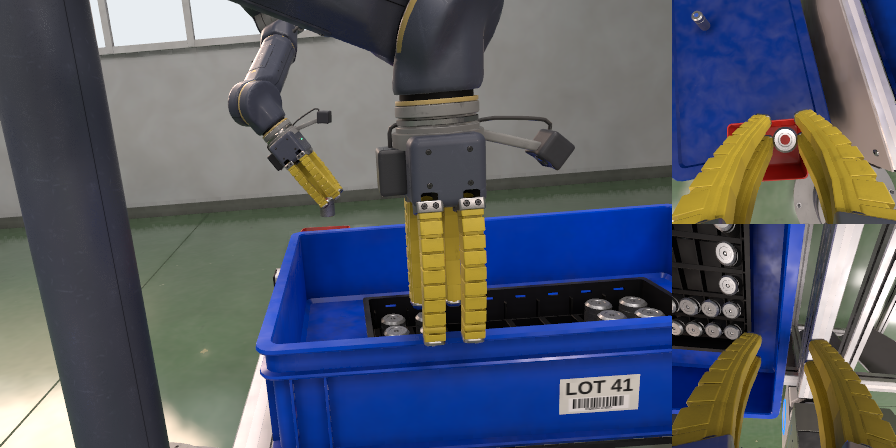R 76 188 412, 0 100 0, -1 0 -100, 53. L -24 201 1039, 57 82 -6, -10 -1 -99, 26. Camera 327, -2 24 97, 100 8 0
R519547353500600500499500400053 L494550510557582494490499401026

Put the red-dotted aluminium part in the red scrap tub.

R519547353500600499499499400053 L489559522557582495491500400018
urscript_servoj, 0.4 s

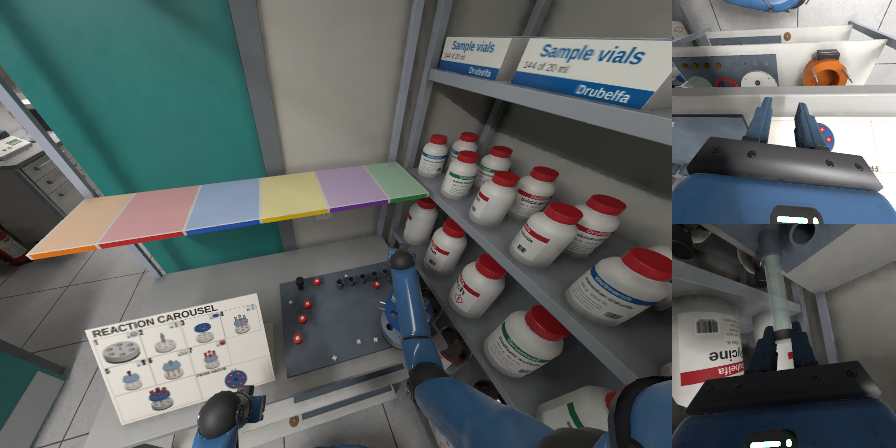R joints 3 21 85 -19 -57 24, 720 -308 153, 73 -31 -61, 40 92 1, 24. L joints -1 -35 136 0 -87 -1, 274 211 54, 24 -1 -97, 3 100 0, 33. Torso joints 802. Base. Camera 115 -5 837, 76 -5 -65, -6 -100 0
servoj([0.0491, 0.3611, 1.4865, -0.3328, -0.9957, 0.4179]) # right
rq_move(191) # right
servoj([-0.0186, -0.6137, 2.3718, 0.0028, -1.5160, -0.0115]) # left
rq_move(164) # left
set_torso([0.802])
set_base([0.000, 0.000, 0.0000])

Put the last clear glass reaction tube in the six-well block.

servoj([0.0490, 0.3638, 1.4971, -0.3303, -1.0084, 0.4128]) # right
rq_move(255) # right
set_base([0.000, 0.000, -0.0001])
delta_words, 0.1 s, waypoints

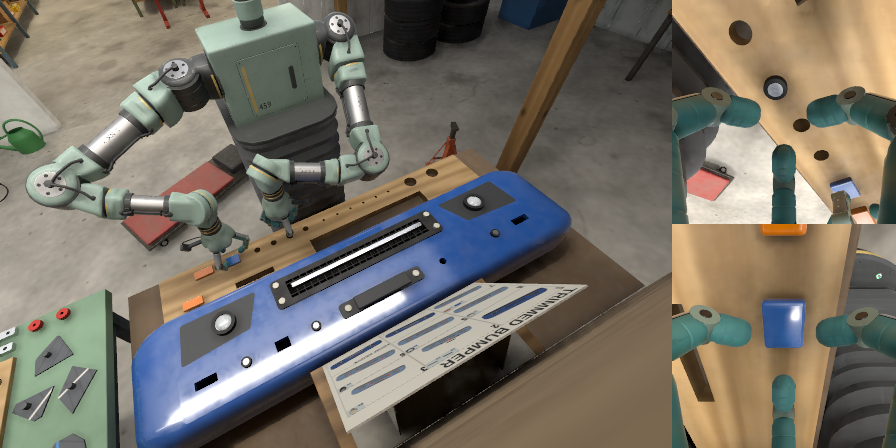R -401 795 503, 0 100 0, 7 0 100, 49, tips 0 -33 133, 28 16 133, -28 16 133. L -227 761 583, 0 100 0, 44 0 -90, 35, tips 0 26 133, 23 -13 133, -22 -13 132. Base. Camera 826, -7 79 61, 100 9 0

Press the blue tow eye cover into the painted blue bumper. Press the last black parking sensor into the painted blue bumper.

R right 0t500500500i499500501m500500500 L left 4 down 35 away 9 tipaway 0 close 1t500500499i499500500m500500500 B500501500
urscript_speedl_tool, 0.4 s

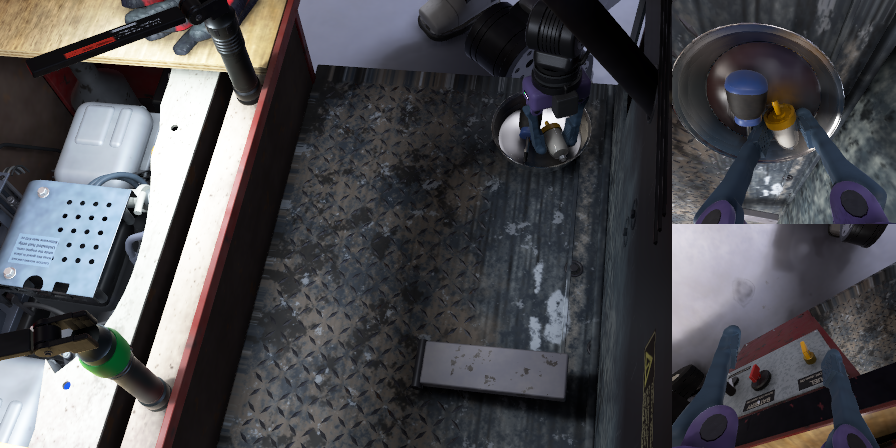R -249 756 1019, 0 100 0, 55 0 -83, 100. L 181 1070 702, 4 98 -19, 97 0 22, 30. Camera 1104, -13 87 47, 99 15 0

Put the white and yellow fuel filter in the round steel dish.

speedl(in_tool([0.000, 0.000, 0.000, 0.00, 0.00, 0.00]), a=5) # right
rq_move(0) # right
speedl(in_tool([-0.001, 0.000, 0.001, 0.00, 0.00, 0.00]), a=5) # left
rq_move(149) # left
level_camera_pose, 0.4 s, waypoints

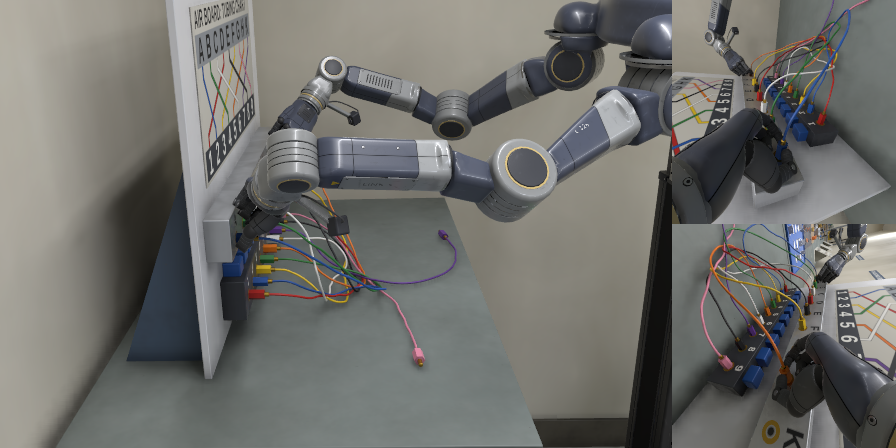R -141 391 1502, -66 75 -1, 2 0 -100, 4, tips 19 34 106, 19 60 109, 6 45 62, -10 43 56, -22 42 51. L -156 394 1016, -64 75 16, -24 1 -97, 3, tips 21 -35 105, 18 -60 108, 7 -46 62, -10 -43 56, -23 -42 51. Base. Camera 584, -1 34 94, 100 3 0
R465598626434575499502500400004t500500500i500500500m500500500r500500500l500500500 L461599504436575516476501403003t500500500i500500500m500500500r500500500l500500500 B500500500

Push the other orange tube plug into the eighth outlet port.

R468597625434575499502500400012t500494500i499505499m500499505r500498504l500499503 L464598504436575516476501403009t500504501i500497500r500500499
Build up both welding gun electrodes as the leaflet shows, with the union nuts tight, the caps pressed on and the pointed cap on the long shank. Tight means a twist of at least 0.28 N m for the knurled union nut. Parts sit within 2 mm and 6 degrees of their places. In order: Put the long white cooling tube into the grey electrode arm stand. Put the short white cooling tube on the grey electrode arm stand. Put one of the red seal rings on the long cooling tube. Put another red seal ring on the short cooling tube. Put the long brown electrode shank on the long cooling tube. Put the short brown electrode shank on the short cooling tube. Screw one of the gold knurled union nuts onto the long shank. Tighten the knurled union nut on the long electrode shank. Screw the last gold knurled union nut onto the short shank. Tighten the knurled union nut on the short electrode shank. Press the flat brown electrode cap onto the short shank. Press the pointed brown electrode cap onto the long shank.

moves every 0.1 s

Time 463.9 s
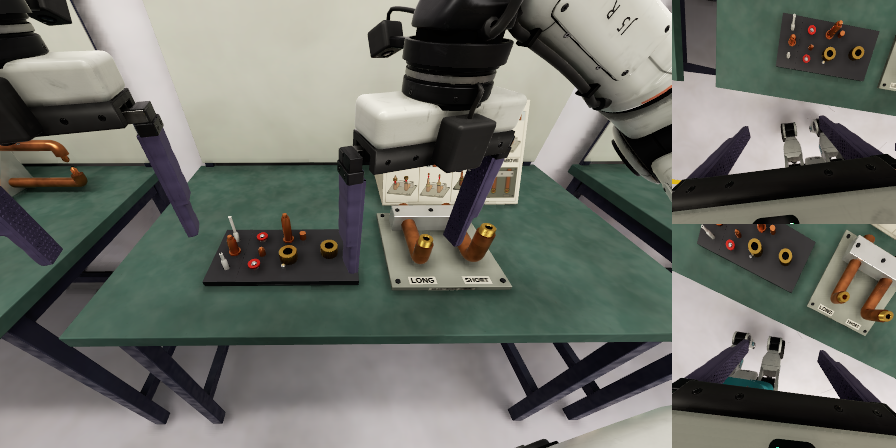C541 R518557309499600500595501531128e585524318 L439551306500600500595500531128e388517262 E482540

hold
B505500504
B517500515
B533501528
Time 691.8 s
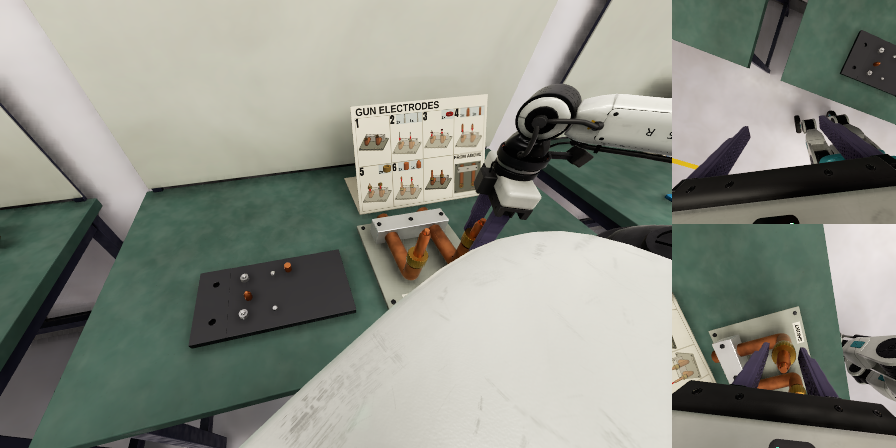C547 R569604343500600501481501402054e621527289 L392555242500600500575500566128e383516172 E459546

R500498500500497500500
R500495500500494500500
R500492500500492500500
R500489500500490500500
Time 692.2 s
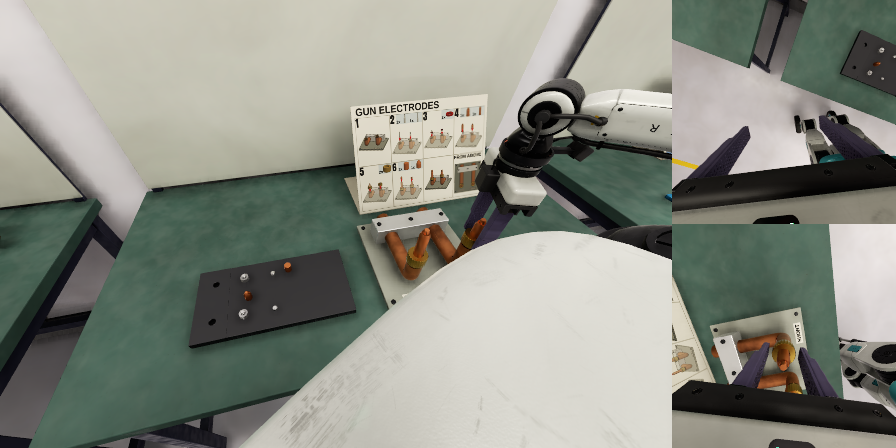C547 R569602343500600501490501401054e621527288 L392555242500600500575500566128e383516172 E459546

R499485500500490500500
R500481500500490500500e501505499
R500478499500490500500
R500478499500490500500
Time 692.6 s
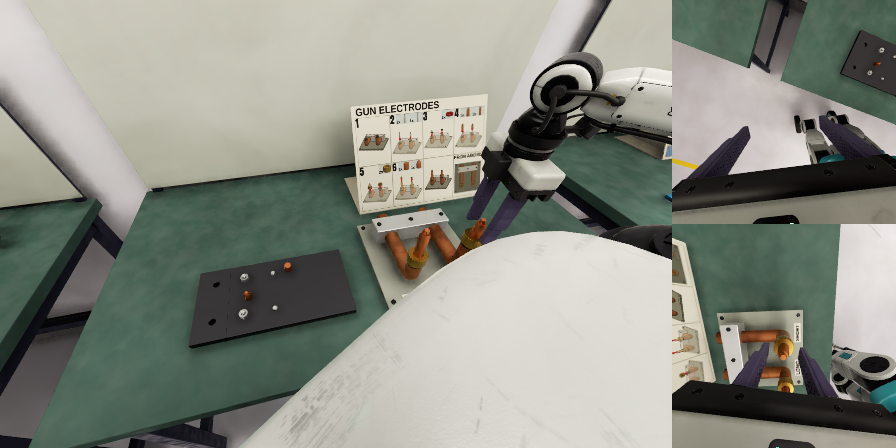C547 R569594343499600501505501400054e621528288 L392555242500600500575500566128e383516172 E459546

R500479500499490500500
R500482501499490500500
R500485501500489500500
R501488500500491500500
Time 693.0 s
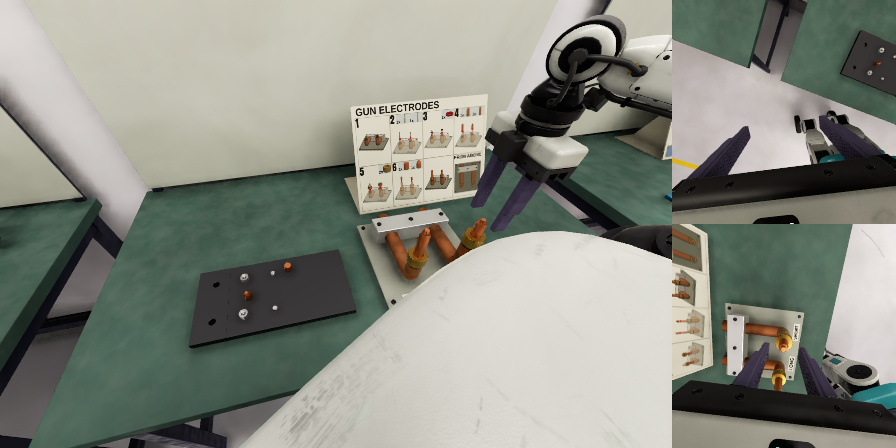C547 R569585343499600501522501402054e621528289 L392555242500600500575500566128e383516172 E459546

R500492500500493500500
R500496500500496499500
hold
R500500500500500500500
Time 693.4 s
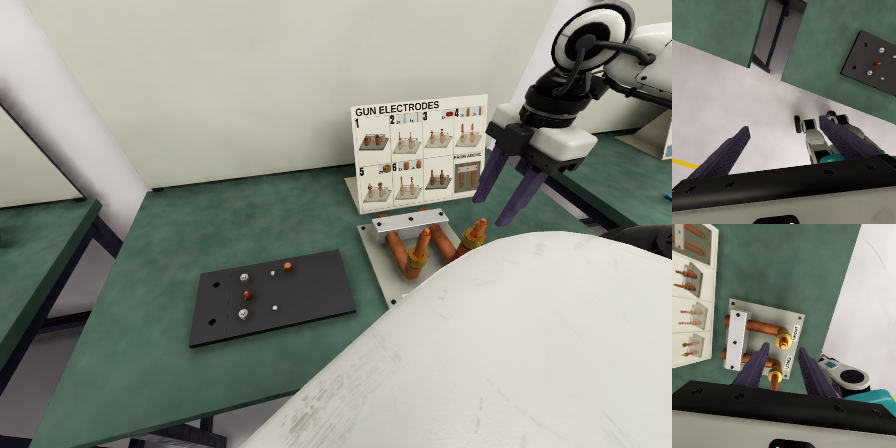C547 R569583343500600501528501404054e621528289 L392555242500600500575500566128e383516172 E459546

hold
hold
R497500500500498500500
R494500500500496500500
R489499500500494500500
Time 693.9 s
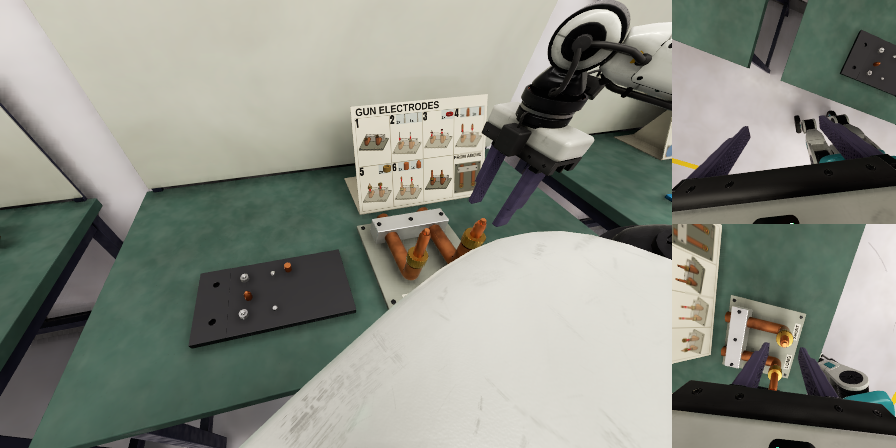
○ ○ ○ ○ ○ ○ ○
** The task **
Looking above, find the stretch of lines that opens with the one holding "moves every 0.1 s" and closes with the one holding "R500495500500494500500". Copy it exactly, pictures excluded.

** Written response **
moves every 0.1 s

Time 463.9 s
C541 R518557309499600500595501531128e585524318 L439551306500600500595500531128e388517262 E482540

hold
B505500504
B517500515
B533501528
Time 691.8 s
C547 R569604343500600501481501402054e621527289 L392555242500600500575500566128e383516172 E459546

R500498500500497500500
R500495500500494500500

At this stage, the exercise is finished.